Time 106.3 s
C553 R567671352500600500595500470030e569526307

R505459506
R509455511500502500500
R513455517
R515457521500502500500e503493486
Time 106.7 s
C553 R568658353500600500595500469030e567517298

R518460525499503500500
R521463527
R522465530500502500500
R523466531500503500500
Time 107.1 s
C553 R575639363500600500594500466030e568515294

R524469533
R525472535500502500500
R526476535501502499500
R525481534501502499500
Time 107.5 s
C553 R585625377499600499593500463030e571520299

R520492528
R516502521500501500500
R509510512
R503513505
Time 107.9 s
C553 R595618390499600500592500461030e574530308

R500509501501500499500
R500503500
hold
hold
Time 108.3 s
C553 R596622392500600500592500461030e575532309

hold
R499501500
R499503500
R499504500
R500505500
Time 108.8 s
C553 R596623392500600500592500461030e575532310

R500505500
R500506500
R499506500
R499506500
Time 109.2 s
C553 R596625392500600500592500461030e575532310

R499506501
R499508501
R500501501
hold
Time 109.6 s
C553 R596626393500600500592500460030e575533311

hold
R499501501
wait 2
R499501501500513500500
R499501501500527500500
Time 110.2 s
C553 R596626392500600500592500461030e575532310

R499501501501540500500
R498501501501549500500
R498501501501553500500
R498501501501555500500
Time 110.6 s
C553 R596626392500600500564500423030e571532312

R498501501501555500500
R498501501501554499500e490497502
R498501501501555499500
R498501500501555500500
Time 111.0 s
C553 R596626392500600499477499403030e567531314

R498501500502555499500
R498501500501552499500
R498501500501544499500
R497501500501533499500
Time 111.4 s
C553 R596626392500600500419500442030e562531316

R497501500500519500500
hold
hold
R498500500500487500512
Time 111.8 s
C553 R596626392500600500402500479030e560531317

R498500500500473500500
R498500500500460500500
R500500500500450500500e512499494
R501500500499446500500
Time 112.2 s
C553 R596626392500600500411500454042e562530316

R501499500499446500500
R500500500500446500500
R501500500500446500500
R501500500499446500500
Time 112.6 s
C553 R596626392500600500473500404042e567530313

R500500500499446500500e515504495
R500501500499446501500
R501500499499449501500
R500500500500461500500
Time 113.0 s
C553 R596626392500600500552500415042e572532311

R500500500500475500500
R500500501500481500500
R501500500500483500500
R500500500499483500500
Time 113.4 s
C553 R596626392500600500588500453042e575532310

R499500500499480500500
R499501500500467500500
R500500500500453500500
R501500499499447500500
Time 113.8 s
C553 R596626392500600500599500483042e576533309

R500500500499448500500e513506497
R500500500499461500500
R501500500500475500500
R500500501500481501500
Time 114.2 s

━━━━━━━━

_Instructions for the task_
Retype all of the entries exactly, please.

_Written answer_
Time 106.3 s
C553 R567671352500600500595500470030e569526307

R505459506
R509455511500502500500
R513455517
R515457521500502500500e503493486
Time 106.7 s
C553 R568658353500600500595500469030e567517298

R518460525499503500500
R521463527
R522465530500502500500
R523466531500503500500
Time 107.1 s
C553 R575639363500600500594500466030e568515294

R524469533
R525472535500502500500
R526476535501502499500
R525481534501502499500
Time 107.5 s
C553 R585625377499600499593500463030e571520299

R520492528
R516502521500501500500
R509510512
R503513505
Time 107.9 s
C553 R595618390499600500592500461030e574530308

R500509501501500499500
R500503500
hold
hold
Time 108.3 s
C553 R596622392500600500592500461030e575532309

hold
R499501500
R499503500
R499504500
R500505500
Time 108.8 s
C553 R596623392500600500592500461030e575532310

R500505500
R500506500
R499506500
R499506500
Time 109.2 s
C553 R596625392500600500592500461030e575532310

R499506501
R499508501
R500501501
hold
Time 109.6 s
C553 R596626393500600500592500460030e575533311

hold
R499501501
wait 2
R499501501500513500500
R499501501500527500500
Time 110.2 s
C553 R596626392500600500592500461030e575532310

R499501501501540500500
R498501501501549500500
R498501501501553500500
R498501501501555500500
Time 110.6 s
C553 R596626392500600500564500423030e571532312

R498501501501555500500
R498501501501554499500e490497502
R498501501501555499500
R498501500501555500500
Time 111.0 s
C553 R596626392500600499477499403030e567531314

R498501500502555499500
R498501500501552499500
R498501500501544499500
R497501500501533499500
Time 111.4 s
C553 R596626392500600500419500442030e562531316

R497501500500519500500
hold
hold
R498500500500487500512
Time 111.8 s
C553 R596626392500600500402500479030e560531317

R498500500500473500500
R498500500500460500500
R500500500500450500500e512499494
R501500500499446500500
Time 112.2 s
C553 R596626392500600500411500454042e562530316

R501499500499446500500
R500500500500446500500
R501500500500446500500
R501500500499446500500
Time 112.6 s
C553 R596626392500600500473500404042e567530313

R500500500499446500500e515504495
R500501500499446501500
R501500499499449501500
R500500500500461500500
Time 113.0 s
C553 R596626392500600500552500415042e572532311

R500500500500475500500
R500500501500481500500
R501500500500483500500
R500500500499483500500
Time 113.4 s
C553 R596626392500600500588500453042e575532310

R499500500499480500500
R499501500500467500500
R500500500500453500500
R501500499499447500500
Time 113.8 s
C553 R596626392500600500599500483042e576533309

R500500500499448500500e513506497
R500500500499461500500
R501500500500475500500
R500500501500481501500
Time 114.2 s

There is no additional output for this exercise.